Para quem presta atenção, a vida é cheia de mistérios e o mais intrigante deles é a própria morte.
Na década de 1980 veio do interior para minha casa uma jovem bonita e simpática, que vou chamar de A., para manter sua identidade e dignidade em sigilo.
Veio para morar e ajudar nos serviços caseiros. Como era uma pessoa de excelente caráter foi logo promovida em nossa afeição e ficou fazendo parte integrante da família.
Certas pessoas chegavam até pensar que era minha filha, pelo afeto e pela intimidade que possuía comigo, minha mulher e filhos.
Ela estudava de noite e dizia que queria fazer uma faculdade, no que era incentivada por todos.
Certo dia ela nos comunicou que ia abandonar os estudos, já que estava apaixonada por um rapaz, com quem casou e foi morar com ele.
Mas, não perdemos o contato. Tiveram um filho que ficou sendo nosso afilhado de batismo.
Tempos depois, soubemos que sua vida conjugal não andava bem.
Discutiam, brigavam, enfim, coisas do gênero, que ele confidenciava para minha mulher.
Certo sábado, pela manhã nossa família acordou satisfeita.
Iríamos fazer compras e almoçar no shopping.
Meus filhos e filha eram uma só felicidade. Tomaram banho, vestiram-se, cantavam, brincavam, sorriam e se soltaram de alegria ao chegarem ao templo do consumo.
Depois das brincadeiras infantis, almoçamos e as crianças tornaram a correr pelo shopping numa só felicidade, depois de ganharem presentinhos.
Em dado momento, sem motivo aparente, todos começamos a sentir uma tristeza inexplicável.
As crianças ficaram quietas, eu e a esposa ficamos jururus.
Sentimos uma vontade imensa de ir embora. De repente aquilo ali perdera subitamente o encanto.
Pegamos o carro e saímos no rumo de casa.
Já no trânsito, tentei usar a buzina do carro, que era perfeita, mas esta não funcionou. Tentei várias vezes e nada.
Olhei para o meu relógio de pulso que era novo e com a bateria carregada e vi que estava parado, marcando exatamente 12:30 (doze horas e trinta minutos) daquele sábado.
Todos seguiam em silêncio no veículo, em contraste com alegria de pouco tempo antes.
Mal chegamos em casa e me telefonaram do Hospital Guadalupe perguntando se eu conhecia essa pessoa.

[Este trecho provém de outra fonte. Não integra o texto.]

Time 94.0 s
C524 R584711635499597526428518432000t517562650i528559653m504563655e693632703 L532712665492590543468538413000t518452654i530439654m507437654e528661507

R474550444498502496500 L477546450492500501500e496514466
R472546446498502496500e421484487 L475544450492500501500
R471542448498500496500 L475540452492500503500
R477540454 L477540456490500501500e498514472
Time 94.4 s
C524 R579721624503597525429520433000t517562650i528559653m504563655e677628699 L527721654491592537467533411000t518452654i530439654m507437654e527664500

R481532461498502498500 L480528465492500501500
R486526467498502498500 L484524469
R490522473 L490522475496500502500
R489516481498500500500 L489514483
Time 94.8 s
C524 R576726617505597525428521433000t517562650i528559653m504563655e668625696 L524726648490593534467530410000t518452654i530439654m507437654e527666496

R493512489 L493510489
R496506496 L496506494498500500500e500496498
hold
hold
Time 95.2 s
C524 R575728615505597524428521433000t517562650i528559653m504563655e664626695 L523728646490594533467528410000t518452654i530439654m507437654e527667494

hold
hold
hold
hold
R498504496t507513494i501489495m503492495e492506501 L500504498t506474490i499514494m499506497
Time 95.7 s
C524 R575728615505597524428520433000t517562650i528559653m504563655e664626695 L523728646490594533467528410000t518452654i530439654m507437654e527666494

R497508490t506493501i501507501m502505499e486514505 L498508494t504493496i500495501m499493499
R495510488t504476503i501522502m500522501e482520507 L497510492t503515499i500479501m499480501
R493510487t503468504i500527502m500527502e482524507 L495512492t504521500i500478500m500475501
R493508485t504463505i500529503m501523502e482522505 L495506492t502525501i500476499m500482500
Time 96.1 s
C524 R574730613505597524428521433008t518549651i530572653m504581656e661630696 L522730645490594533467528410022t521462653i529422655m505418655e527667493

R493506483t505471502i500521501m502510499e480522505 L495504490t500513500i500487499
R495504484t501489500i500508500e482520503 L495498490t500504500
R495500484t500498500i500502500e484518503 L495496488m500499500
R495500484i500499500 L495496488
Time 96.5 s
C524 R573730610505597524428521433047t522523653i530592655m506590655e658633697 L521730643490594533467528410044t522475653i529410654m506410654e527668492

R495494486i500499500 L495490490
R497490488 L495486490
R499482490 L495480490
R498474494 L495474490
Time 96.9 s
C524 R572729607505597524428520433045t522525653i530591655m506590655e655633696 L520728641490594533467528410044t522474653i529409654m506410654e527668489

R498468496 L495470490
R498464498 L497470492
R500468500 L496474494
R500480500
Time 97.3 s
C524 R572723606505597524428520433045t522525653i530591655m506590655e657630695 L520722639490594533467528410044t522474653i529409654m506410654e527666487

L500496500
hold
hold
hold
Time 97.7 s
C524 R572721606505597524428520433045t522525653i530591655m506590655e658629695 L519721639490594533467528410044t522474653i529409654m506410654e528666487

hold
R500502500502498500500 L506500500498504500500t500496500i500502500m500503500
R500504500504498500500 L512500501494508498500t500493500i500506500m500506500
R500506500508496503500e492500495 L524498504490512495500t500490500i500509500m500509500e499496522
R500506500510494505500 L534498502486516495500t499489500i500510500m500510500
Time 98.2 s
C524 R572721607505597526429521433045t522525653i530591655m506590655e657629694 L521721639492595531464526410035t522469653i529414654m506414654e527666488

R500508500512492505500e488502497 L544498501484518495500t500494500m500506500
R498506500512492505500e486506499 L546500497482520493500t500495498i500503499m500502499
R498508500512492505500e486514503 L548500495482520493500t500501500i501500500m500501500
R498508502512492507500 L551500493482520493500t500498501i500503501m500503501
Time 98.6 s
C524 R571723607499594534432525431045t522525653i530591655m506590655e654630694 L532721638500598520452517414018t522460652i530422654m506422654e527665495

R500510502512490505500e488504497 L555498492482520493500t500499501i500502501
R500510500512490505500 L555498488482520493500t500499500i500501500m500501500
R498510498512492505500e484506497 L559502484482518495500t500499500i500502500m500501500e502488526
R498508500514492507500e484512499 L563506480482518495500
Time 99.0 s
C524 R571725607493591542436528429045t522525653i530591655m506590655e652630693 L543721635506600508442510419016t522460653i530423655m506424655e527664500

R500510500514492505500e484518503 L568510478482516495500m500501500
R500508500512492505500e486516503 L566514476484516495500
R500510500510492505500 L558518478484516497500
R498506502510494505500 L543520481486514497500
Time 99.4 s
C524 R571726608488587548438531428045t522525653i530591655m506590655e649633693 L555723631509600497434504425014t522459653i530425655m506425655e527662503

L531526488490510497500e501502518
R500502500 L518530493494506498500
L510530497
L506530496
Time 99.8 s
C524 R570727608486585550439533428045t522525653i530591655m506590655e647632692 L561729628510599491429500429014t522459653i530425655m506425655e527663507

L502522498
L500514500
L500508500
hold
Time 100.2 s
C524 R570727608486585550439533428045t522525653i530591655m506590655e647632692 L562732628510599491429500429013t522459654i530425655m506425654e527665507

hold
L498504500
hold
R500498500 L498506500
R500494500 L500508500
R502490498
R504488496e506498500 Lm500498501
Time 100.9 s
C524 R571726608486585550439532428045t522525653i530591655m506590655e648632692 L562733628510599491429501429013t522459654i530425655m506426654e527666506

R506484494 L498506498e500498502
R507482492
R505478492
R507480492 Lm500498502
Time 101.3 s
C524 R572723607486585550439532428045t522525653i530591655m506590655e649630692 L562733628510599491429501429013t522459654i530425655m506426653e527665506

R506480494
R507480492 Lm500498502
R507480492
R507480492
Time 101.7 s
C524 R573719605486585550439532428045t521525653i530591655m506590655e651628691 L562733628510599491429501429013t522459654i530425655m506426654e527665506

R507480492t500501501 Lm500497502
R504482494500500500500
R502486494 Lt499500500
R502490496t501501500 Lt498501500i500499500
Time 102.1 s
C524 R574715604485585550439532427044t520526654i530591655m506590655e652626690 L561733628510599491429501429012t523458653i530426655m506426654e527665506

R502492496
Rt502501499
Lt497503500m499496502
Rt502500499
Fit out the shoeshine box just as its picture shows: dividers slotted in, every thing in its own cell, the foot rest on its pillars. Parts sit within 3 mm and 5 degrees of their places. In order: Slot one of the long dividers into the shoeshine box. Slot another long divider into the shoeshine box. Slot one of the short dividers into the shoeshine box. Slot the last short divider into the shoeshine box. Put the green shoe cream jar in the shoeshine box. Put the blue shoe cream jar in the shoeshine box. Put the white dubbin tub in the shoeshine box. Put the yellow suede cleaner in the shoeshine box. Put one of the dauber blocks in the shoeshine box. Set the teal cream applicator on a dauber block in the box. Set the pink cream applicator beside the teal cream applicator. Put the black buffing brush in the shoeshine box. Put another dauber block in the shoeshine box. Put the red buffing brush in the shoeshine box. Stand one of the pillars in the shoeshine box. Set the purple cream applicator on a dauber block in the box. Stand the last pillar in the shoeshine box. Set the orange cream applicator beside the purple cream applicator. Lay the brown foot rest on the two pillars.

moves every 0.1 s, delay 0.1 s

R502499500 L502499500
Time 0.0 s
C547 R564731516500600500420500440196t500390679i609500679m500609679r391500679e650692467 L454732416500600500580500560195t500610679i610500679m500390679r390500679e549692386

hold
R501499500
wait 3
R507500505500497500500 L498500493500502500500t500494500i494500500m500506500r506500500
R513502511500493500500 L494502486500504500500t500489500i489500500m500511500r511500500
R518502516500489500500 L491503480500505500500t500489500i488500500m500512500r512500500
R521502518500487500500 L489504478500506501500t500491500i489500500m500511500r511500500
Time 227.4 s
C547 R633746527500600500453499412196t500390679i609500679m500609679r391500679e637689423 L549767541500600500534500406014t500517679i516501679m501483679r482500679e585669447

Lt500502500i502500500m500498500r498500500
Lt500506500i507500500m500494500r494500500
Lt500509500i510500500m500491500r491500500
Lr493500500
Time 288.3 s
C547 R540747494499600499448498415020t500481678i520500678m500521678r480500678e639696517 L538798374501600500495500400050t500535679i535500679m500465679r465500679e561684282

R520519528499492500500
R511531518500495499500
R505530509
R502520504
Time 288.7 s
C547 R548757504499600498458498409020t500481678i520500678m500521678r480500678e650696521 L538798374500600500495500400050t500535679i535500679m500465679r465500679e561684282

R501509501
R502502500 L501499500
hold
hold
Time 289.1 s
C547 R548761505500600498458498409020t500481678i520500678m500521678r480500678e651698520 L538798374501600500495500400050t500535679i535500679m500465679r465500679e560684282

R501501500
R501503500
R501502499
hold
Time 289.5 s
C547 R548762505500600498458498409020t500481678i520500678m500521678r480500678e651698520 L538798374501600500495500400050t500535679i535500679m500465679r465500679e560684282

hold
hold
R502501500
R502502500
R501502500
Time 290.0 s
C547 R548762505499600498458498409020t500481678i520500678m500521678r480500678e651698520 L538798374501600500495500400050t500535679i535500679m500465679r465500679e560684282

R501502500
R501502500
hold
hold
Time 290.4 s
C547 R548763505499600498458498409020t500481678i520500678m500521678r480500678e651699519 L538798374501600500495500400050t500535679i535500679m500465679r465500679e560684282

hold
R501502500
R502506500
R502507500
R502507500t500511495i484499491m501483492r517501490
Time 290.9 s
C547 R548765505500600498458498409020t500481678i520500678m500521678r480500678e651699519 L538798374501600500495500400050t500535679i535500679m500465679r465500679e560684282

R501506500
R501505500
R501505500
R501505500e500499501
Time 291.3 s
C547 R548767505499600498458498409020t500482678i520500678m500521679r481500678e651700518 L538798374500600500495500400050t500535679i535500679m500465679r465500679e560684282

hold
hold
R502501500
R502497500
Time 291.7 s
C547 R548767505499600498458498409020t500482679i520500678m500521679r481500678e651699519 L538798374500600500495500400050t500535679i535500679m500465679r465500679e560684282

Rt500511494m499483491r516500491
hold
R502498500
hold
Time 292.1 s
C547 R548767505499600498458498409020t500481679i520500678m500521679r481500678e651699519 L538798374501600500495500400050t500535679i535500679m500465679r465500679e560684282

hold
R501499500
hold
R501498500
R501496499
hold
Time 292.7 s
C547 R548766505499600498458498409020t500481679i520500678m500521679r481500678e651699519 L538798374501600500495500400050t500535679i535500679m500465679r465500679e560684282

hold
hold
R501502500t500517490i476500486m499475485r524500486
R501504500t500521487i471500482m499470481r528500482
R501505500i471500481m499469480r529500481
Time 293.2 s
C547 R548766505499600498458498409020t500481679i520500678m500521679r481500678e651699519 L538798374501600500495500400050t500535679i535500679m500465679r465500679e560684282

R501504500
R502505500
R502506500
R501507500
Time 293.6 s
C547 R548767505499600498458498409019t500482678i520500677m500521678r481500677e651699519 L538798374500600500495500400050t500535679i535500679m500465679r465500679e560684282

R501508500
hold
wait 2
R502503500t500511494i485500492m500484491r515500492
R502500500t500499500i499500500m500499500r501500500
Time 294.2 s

Falei que sim. Então me disseram que algo havia acontecido com ela e pediram minha presença urgente naquele local.
Deixamos a criançada com minha sogra.
Quando eu e minha mulher chegamos no Hospital fomos mandados para o necrotério.
E lá jazia o corpo sem vida da nossa amiga A.
Vizinhos dela nos informaram que ela teria brigado com o marido e, angustiada ingeriu uma dose cavalar do conhecido veneno “chumbinho”.
Pendurada no dedão do pé da falecida, uma placa anunciava a hora do óbito: exatamente às 12:30.
E o meu relógio e buzina do carro voltaram a funcionar de novo.